Asked how farmers can prepare themselves for weather patterns, González Romero responds: “Farmers need access to climate services to optimize crop management and resources.” She adds that their capacity to prepare themselves for weather patterns also depends on their economic resources and the time they have to prepare.

Moreover, explains González Romero, there are financial instruments for climate risk transfers, such as index-based insurances, that could mitigate the harm of adverse climate events, be it floods or droughts. “They exist, but they are not widely available in Colombia, nor South America.”

At an institutional level, the government could create forecast-based financing systems that would trigger cash transfers to impacted workers if droughts or floods harm their crops, notes González Romero.
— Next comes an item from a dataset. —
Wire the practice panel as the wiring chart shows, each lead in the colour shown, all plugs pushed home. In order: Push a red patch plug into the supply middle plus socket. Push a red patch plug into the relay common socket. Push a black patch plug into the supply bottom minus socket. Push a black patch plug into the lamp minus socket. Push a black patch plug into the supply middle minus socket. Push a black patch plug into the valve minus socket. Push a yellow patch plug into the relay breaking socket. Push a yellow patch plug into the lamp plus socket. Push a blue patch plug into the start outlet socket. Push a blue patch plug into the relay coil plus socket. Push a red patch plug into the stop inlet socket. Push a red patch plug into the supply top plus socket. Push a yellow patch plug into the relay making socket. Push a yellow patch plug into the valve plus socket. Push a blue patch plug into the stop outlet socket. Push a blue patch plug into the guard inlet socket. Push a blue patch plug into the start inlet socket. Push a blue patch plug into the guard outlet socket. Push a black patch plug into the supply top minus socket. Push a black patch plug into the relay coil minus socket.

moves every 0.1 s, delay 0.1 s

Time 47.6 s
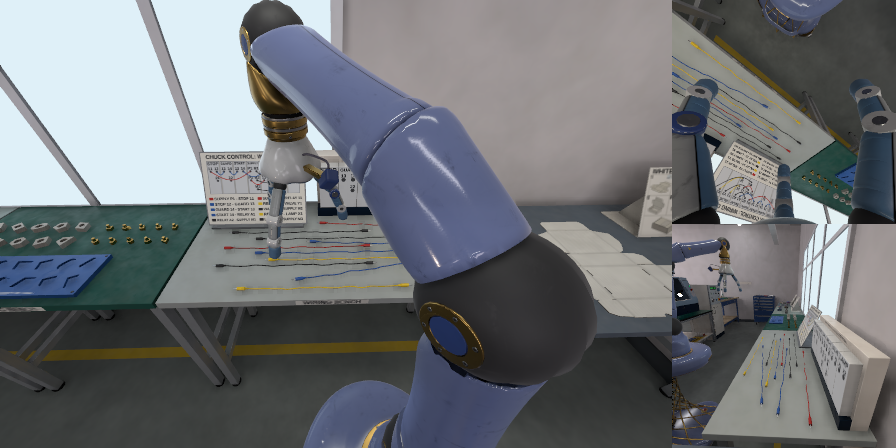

Multilateral organizations are also preparing for La Niña while they still try to alleviate the pandemic’s consequences. To ensure that malnutrition is not widespread, the FAO argues that food supply systems should be prioritized. However, some roads have become unusable, tells Peña from the WFP to IPS, adding that, for example, in-kind food transport to Alta Guajira was delayed in October.

The population that is expected to be impacted by La Niña is the most vulnerable, say the FAO representatives, adding that the same sector has also suffered the most during the pandemic.

The WFP is mobilizing “cash-based transfers where possible, and in-kind is also planned for areas where markets are not fully functional,” says the institution. They are working in Arauca, Bolívar, Chocó, La Guajira, and Norte de Santander, where food insecurity is widespread.

On its part, UNICEF is prepared to provide nutritional supplements to children under five years of age in the sites where WFP delivers food support.

As institutions and farmers try to grapple with the possibility of La Niña, stakeholders fear the weather phenomenon will deepen the socioeconomic differences already sharpened by the pandemic—especially in rural areas.

Still, it’s hard to predict the consequences of the phenomenon until it hits the country. “We have yet to see what La Niña brings,” concluded González Romero on a cautionary note.